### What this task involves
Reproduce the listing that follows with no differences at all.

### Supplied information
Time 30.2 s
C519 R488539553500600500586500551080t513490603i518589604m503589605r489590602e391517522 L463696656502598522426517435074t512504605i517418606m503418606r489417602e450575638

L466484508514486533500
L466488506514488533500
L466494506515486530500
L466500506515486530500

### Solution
Time 30.2 s
C519 R488539553500600500586500551080t513490603i518589604m503589605r489590602e391517522 L463696656502598522426517435074t512504605i517418606m503418606r489417602e450575638

L466484508514486533500
L466488506514488533500
L466494506515486530500
L466500506515486530500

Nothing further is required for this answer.